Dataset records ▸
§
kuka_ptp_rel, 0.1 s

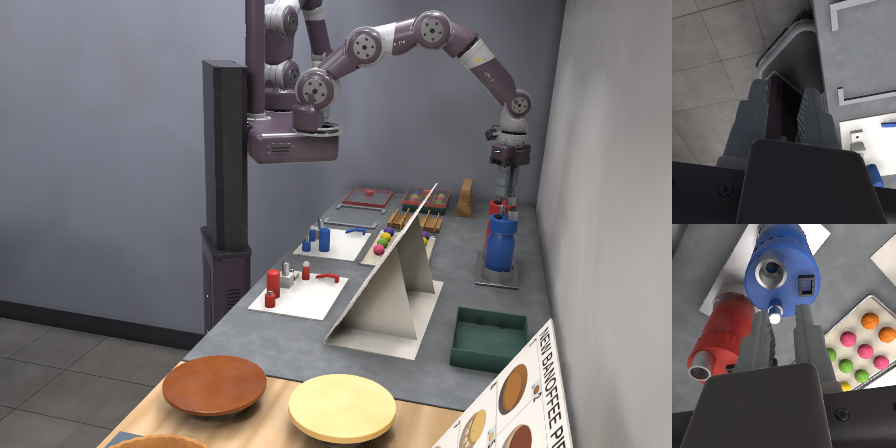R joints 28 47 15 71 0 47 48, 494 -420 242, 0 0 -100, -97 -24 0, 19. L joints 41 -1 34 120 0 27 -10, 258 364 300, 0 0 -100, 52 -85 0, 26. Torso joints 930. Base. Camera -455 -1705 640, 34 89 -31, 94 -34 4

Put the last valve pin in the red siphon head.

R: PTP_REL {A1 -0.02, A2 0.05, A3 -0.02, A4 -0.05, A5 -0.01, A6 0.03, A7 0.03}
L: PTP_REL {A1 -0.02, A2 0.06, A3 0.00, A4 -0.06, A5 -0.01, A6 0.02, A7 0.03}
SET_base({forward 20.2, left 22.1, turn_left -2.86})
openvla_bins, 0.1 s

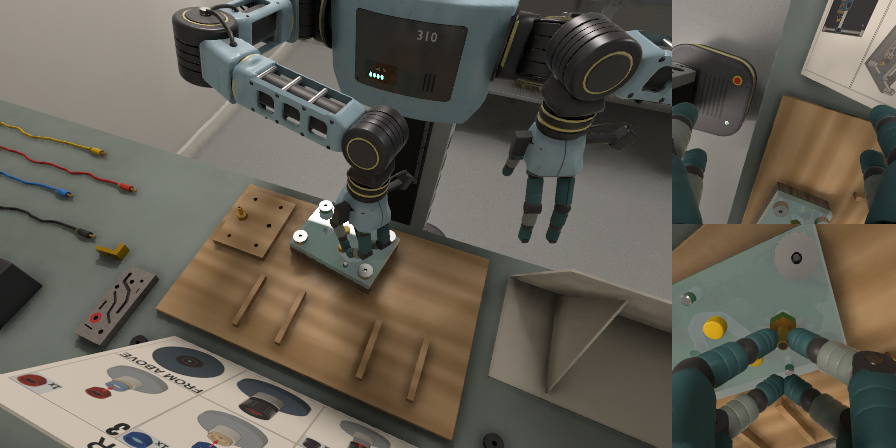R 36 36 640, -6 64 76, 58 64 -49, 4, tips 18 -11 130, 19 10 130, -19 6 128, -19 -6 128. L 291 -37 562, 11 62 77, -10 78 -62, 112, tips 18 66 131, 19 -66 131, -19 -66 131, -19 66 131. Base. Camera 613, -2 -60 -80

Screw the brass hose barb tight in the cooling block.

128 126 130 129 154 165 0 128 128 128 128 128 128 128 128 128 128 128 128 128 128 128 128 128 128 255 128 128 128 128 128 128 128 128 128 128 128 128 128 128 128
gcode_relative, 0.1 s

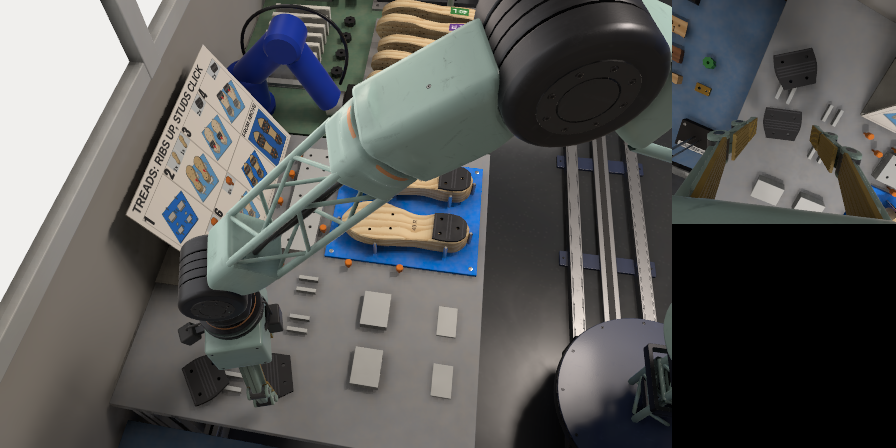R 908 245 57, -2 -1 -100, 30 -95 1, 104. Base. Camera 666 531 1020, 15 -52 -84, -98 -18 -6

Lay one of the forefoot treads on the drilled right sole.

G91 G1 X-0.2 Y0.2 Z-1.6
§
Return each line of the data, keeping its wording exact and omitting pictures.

kuka_ptp_rel, 0.1 s

R joints 28 47 15 71 0 47 48, 494 -420 242, 0 0 -100, -97 -24 0, 19. L joints 41 -1 34 120 0 27 -10, 258 364 300, 0 0 -100, 52 -85 0, 26. Torso joints 930. Base. Camera -455 -1705 640, 34 89 -31, 94 -34 4

Put the last valve pin in the red siphon head.

R: PTP_REL {A1 -0.02, A2 0.05, A3 -0.02, A4 -0.05, A5 -0.01, A6 0.03, A7 0.03}
L: PTP_REL {A1 -0.02, A2 0.06, A3 0.00, A4 -0.06, A5 -0.01, A6 0.02, A7 0.03}
SET_base({forward 20.2, left 22.1, turn_left -2.86})
openvla_bins, 0.1 s

R 36 36 640, -6 64 76, 58 64 -49, 4, tips 18 -11 130, 19 10 130, -19 6 128, -19 -6 128. L 291 -37 562, 11 62 77, -10 78 -62, 112, tips 18 66 131, 19 -66 131, -19 -66 131, -19 66 131. Base. Camera 613, -2 -60 -80

Screw the brass hose barb tight in the cooling block.

128 126 130 129 154 165 0 128 128 128 128 128 128 128 128 128 128 128 128 128 128 128 128 128 128 255 128 128 128 128 128 128 128 128 128 128 128 128 128 128 128
gcode_relative, 0.1 s

R 908 245 57, -2 -1 -100, 30 -95 1, 104. Base. Camera 666 531 1020, 15 -52 -84, -98 -18 -6

Lay one of the forefoot treads on the drilled right sole.

G91 G1 X-0.2 Y0.2 Z-1.6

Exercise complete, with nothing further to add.